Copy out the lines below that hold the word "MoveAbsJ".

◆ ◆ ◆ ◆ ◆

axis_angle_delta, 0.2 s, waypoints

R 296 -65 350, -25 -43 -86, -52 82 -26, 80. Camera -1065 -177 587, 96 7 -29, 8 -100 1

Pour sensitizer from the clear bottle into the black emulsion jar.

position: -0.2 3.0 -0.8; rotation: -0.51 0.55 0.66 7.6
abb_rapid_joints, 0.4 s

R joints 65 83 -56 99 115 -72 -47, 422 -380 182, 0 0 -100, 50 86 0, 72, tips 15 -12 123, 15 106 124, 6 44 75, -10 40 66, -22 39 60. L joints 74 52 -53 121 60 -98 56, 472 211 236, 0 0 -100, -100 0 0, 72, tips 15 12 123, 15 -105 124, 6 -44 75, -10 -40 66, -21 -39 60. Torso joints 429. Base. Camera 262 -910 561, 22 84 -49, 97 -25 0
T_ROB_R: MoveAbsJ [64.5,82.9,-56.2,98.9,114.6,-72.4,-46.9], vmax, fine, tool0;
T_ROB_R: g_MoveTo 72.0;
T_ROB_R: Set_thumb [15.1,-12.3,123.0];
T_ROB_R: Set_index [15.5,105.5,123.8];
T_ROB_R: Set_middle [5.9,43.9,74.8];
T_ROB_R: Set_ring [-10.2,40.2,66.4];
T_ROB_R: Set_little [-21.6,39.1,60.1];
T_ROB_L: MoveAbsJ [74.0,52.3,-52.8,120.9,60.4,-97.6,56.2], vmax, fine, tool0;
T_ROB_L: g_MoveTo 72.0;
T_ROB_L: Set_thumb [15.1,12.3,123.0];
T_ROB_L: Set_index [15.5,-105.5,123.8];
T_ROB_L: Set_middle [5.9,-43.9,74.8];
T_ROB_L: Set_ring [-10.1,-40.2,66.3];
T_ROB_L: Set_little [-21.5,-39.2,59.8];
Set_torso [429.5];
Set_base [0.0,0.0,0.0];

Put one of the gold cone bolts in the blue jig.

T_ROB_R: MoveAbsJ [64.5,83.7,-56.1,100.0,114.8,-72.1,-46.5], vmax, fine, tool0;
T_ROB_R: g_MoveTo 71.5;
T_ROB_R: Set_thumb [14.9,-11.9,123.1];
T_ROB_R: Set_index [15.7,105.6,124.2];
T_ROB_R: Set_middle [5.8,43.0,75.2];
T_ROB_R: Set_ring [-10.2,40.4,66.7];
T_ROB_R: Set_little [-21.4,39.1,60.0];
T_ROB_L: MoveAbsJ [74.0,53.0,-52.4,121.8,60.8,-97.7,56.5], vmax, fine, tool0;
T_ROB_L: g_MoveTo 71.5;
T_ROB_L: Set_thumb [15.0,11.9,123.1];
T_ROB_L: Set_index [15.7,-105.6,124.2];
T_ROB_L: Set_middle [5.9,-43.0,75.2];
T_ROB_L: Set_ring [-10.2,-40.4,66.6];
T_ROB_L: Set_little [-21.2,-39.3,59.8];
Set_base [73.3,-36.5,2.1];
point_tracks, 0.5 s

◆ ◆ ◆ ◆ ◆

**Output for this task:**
T_ROB_R: MoveAbsJ [64.5,82.9,-56.2,98.9,114.6,-72.4,-46.9], vmax, fine, tool0;
T_ROB_L: MoveAbsJ [74.0,52.3,-52.8,120.9,60.4,-97.6,56.2], vmax, fine, tool0;
T_ROB_R: MoveAbsJ [64.5,83.7,-56.1,100.0,114.8,-72.1,-46.5], vmax, fine, tool0;
T_ROB_L: MoveAbsJ [74.0,53.0,-52.4,121.8,60.8,-97.7,56.5], vmax, fine, tool0;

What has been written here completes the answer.